The problem is that the most dangerous risks often do not follow the past.
Further reading: Dowd, K., Cotter, J., Humphrey, C., & Woods, M. (2008). How unlucky is 25-sigma? Journal of Portfolio Management, 34(4), 76–80.
After 2008: accepting model risk
After the 2008 crisis, the key lesson wasn’t just to find better formulas.
It was to accept that no model escapes model risk.
And more importantly:
We must never forget that the ruler we rely on may completely fail when the world shifts beyond its assumptions.
Bringing this into the LLM world
This connects directly to LLM systems.
We are using rulers designed for “normal days” to measure systems with three properties at once:
- Stochasticity — outputs are not identical each time
- Privilege — the system can access and act on important data and tools
- Adversary — unlike finance, there are actors actively trying to push the system into failure
Financial markets do have adversarial behaviors (price manipulation, spoofing, front-running), but the difference is targeting.
In LLMs, attacks are designed specifically for the system’s behavior and attack surface—not just exploiting market inefficiencies, but actively searching for failure modes embedded in the system itself.
From fat tails to adversarial tails
Statistically, this resembles fat tails—extreme events happening more often than expected.
But LLMs go beyond that:
- The distribution is non-stationary (it keeps changing)
- There are active agents pulling the tail outward
Even worse, some risks are not just rare events.
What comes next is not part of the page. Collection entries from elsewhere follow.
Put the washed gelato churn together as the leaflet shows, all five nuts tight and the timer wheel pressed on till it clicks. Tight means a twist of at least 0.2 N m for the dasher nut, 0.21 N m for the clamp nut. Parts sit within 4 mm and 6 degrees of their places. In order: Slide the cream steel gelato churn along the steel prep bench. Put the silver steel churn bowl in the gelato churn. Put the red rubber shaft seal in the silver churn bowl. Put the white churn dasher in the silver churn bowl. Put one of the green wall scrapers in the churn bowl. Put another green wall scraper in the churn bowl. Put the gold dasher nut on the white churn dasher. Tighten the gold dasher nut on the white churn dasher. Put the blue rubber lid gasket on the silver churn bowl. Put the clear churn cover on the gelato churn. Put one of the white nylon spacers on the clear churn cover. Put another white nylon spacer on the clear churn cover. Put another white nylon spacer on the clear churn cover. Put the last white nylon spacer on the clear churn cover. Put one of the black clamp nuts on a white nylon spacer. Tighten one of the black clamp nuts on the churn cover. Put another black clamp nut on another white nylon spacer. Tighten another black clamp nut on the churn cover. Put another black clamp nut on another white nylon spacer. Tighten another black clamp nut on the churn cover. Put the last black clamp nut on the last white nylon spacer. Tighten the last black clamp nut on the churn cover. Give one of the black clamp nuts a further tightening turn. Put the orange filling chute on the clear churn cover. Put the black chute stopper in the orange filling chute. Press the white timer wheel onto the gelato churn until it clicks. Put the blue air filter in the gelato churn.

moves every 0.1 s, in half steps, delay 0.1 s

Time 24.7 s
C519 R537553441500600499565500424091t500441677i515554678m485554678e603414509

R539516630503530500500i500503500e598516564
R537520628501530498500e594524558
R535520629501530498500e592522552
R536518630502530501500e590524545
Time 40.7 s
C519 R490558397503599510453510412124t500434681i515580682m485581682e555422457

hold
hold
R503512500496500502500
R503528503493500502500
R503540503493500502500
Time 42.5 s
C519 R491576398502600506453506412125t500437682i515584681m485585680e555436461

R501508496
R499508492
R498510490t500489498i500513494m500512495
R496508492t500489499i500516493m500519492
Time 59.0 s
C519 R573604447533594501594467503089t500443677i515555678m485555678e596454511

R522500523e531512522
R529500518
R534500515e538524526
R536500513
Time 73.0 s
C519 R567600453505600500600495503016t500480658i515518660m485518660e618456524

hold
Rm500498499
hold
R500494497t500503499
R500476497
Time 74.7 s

They are:
Discovered, repeatable vulnerabilities waiting to be reused.
Why benchmarks are not enough
Testing LLMs with standard benchmarks is like backtesting a portfolio during calm market periods.
It tells you how the system behaves under normal conditions—but not how it breaks under pressure.
That’s why adversarial evaluations are emerging: to simulate attackers who adapt and search for weaknesses.
When scale makes failure inevitable
As systems grow large enough, the failure of our “ruler” becomes unavoidable.
In probability, rare events become inevitable with enough time and scale.
When LLMs are deployed:
- to millions of users
- over long periods
- with real system integrations
Three things happen simultaneously:
1. Time
Rare edge cases eventually occur.
A system tested for hundreds of hours can still fail in month four—because testing has scope limits, but reality doesn’t.
2. People
A more diverse population—including adversarial users—interacts with the system in unexpected ways.
Not just direct jailbreaks, but:
- context manipulation
- language tricks
- role-play
- malicious documents
There’s also an incentive mismatch:
- Testing teams stop when scope is complete
- Real users keep exploring (they’ve paid for it)
Ironically, paying users may explore systems more deeply than bounded test teams.
Even bug bounty programs don’t fully solve this:
- high-skill individuals often don’t participate due to friction
- yet they still use the system—and may discover vulnerabilities anyway
3. Propagation
This is no longer probability—it becomes contagion.
Once a vulnerability is discovered:
- it spreads via Discord, Reddit, templates
- it evolves and mutates
Unlike random failures, exploits have:
- memory
- learning
- replication
Behavioral vulnerabilities in LLMs rarely disappear completely. Even if one pattern is patched, the underlying principle often survives and reappears in new forms.
What once required expertise becomes copy-paste.
The question changes
The question is no longer:
“Will something bad happen?”
But:
“When will it happen?”
The lesson from finance
Even with sophisticated tools, if the underlying assumptions are wrong, the numbers only create a false sense of safety.
The real risk remains in the blind spots.
In LLM systems, the issue goes further:
We don’t just use the ruler—we turn it into a target.
Benchmarks, defense rates, evaluation scores become optimization goals rather than tools for understanding risk.
And when that happens, something deeper breaks:
- developers optimize for metrics
- evaluators optimize for metrics
- attackers optimize against metrics
A measurement designed to observe risk becomes a mechanism that distorts risk.
This is Goodhart’s Law.
And that’s where the next post begins.
English translation by ChatGPT (GPT-5.2), from the original Thai text.